Vojanovy sady / Vojan's Garden (Prague)
N 50° 05.331 E 014° 24.565
33U E 457753 N 5548676
Vojanovy sady (Vojan's Garden), the oldest preserved garden in Prague (firstly mentioned in 1248), is hidden behind walls and houses in the Lesser Town district and offers very intimate atmosphere of old monastery gardens.
Waymark Code: WME96H
Location: Hlavní město Praha, Czechia
Date Posted: 04/21/2012
Views: 105
Vojanovy sady (Vojan's Garden), the oldest preserved garden in Prague (firstly mentioned in 1248), is hidden behind walls and houses in the Lesser Town district and offers very intimate atmosphere of old monastery gardens.
The Garden was given its current name as late as in 1954, when it was opened to the public and named after Czech actor Eduard Vojan. Even though the other part of its name says a "park" the place retained its original intimate character. Originally it was part of a fruit garden owned by the Bishop residence which was founded in the 13th century in Lesser Town.
In 1661, one part of the area was bought by Emperor Ferdinand III., who founded a monastery on it which became home to female members of Carmelite order and it was the nuns who stamped their idea of modesty into the overall ambience of the garden.

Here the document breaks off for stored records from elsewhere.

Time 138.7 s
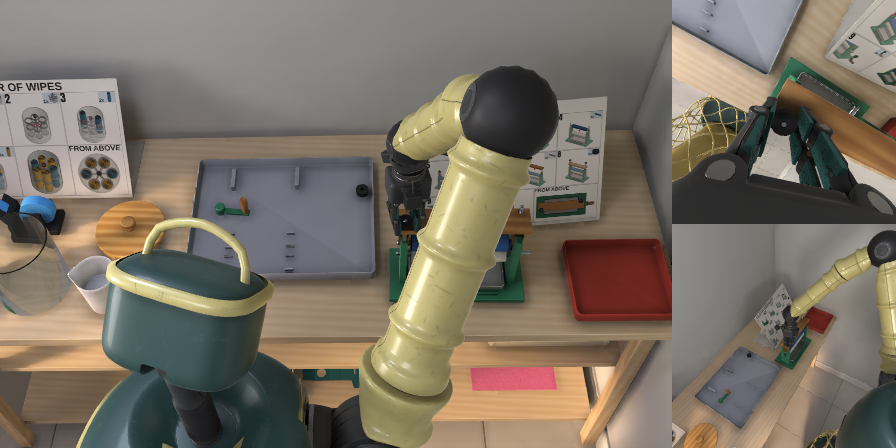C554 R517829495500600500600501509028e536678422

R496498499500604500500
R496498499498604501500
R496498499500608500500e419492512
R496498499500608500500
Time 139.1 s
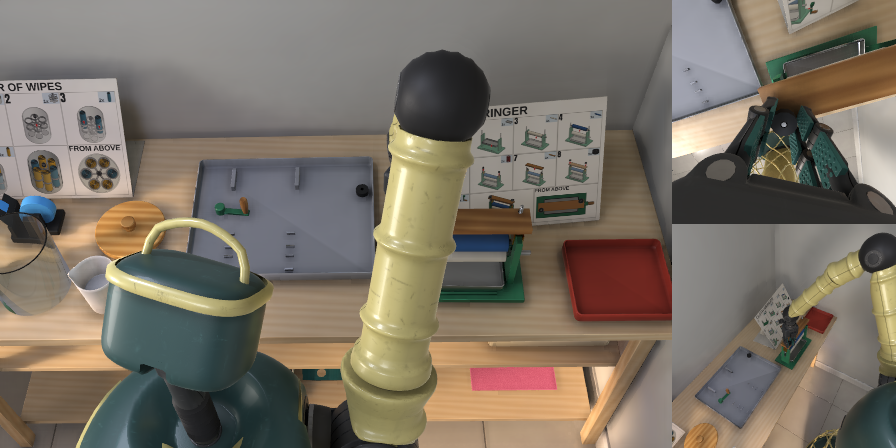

In the 17th century, the arcade wall with alcoves was built between the monastery and the garden. Roughly from around the same time comes the St. Elias Chapel that was designed as a stalagmite cave, something that was very modern in the Baroque time. Chapel of St. Teresa of Avila was added a few dozen years later.
Since 1783 the garden had been maintained by the "Rád anglických panen" (Order of English Virgins) before it was transferred into the hands of the Finance Ministry in 1920. In the same year, the southern part of the garden was partially built up and the northern was adapted into a somewhat historical landscape style.
The garden has probably retained a slightly melancholic echo from its long gone inception in the somewhat sombre middle ages when it was founded as a monastic garden. It was designed to have a formal and strictly geometric layout, an aspect that time has hardly interfered with, except for a few light touches in the style in some parts of the garden in the 1920s.